No Azerbaijão, liberdade de imprensa e liberdade de opinião ainda são noções muito aproximadas. Este país, criado em 1918, é uma extensão da Turquia. Os dois líderes turcos e azeris estão bastante orgulhosos disso, alegando que formam “dois estados, uma nação”. A Armênia encontra-se assim presa em um vício a leste e a oeste.

Curiosidade civilizacional, é do sul que vem parte da sua salvação.

A fronteira armênio-iraniana é de fato um tesouro estimado pelo Irã, aliado histórico da Armênia. Mesmo enredadas na atual revolta de seu povo que aspira a liberdades confiscadas por muito tempo, as autoridades iranianas continuam a demonstrar, em palavras e atos, seu apoio à Armênia. Se a aliança turco-azerbaijana for longe demais, o Irã está pronto para mostrar os dentes e trazer a artilharia pesada. Seus tanques já estão postados na fronteira.

Nesse jogo de poder e relações de poder, a Armênia, que tem pouco mais a oferecer do que sua localização geoestratégica, busca e forja alianças onde pode.

  • Concluiu um acordo de armas com a Índia, que permite ao gigante asiático começar a exportar lançadores multibarris Pinaka, mísseis guiados antitanque Konkurs e munições (incluindo morteiros). A compra de outros equipamentos - drones, drones suicidas, mísseis terra-ar de médio alcance - está em discussão.
  • A União Europeia, liderada pela França de Emmanuel Macron, e abrandada por todos os Estados que vão aquecer este inverno com gás azeri (substituindo o gás russo), enviou uma delegação de observadores. Os armênios vêem nesta ação uma brecha para a UE ir mais longe amanhã, enviando uma força de interposição desta vez, o que permitiria notavelmente à Armênia restaurar suas fronteiras despojadas.

Porque o Azerbaijão está constantemente reescrevendo a geografia à sua maneira.
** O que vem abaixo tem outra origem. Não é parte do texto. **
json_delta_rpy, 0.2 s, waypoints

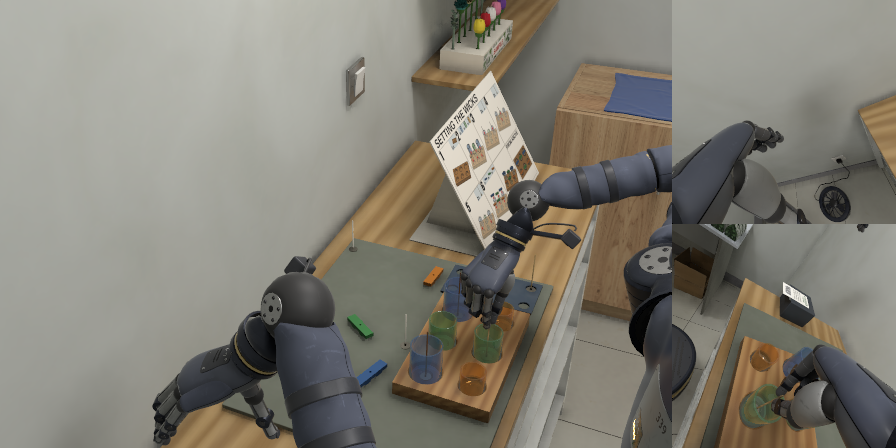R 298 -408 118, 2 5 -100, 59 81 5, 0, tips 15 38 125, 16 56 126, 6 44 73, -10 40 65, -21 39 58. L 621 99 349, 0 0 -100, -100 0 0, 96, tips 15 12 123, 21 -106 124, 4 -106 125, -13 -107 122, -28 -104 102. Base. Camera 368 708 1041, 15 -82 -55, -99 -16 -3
No início de outubro, cientistas da computação pró-azeris substituíram no Google Maps e no Google Earth os nomes toponímicos localizados em pleno território armênio por outros nomes azeris ou turcos. Tal e tal parque na cidade de Sissian tornou-se o Atatürk Park, tal e tal rio, tal aldeia, tal monumento, apareceu com nomes imaginários com sotaques vindos do outro lado da fronteira. A política de apropriação territorial, o desejo de apagar a presença armênia, sabe, assim, estender-se à rede. Através da Fundação Armênio-Americana Tatoyan, os nomes armênios foram restabelecidos.
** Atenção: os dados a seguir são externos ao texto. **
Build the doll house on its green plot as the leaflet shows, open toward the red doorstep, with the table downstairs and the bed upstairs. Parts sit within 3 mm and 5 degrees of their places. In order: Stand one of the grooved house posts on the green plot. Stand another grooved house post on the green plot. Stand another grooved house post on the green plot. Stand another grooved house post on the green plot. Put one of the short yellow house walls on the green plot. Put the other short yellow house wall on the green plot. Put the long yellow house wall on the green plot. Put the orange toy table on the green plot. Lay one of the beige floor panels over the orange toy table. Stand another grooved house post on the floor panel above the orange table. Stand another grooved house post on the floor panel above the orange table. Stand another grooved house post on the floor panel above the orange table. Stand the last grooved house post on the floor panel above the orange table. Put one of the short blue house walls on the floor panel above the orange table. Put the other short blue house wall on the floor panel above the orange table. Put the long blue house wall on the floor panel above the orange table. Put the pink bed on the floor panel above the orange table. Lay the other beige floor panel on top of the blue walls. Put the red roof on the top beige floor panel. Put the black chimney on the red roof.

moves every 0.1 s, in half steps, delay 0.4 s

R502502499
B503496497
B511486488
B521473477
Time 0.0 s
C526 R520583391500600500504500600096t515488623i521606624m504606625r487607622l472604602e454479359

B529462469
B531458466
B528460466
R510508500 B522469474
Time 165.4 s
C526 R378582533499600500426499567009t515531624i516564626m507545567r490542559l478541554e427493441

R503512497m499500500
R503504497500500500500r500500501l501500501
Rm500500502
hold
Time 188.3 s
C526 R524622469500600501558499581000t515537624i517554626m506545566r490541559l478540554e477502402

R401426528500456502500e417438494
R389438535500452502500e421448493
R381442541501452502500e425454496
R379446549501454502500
Mas as autoridades do Azerbaijão forçam os armênios a ficarem vigilantes em todas as frentes.

  • A Rússia, que foi protetora da Armênia, dificilmente desempenha seu papel hoje, atolada em um conflito ucraniano que concentra seus esforços. Assim como o Azerbaijão viu uma oportunidade de atacar a Armênia em 13 de setembro, os Estados Unidos veem uma oportunidade de se firmar nessa região. Após a visita de Nancy Pelosi em setembro passado, uma nova delegação da Câmara dos Deputados dos Estados Unidos é esperada em breve em Yerevan, atestando a vontade americana de participar da situação caucasiana.
  • Alguns estados do Golfo Pérsico estão começando a mostrar seu conhecimento da Armênia, enquanto o Paquistão, inimigo da Índia, está do lado da Turquia e do Azerbaijão.

Novos jogos de alianças estão tomando forma em que a Armênia não deseja se tornar, como a Líbia ou a Síria, o campo de batalha de potências estrangeiras.

A principal preocupação diz respeito à situação em Artsakh (Nagorno-Karabakh). Para proteger as fronteiras da República da Armênia, neste jogo de negociações e alianças, a Armênia terá que abrir mão desse território que permanece étnica, histórica e culturalmente armênio? Geograficamente sem litoral no território azeri, os 120.000 armênios que constituem 98% da população deste território podem ser os grandes perdedores de uma política de limpeza étnica que nunca termina.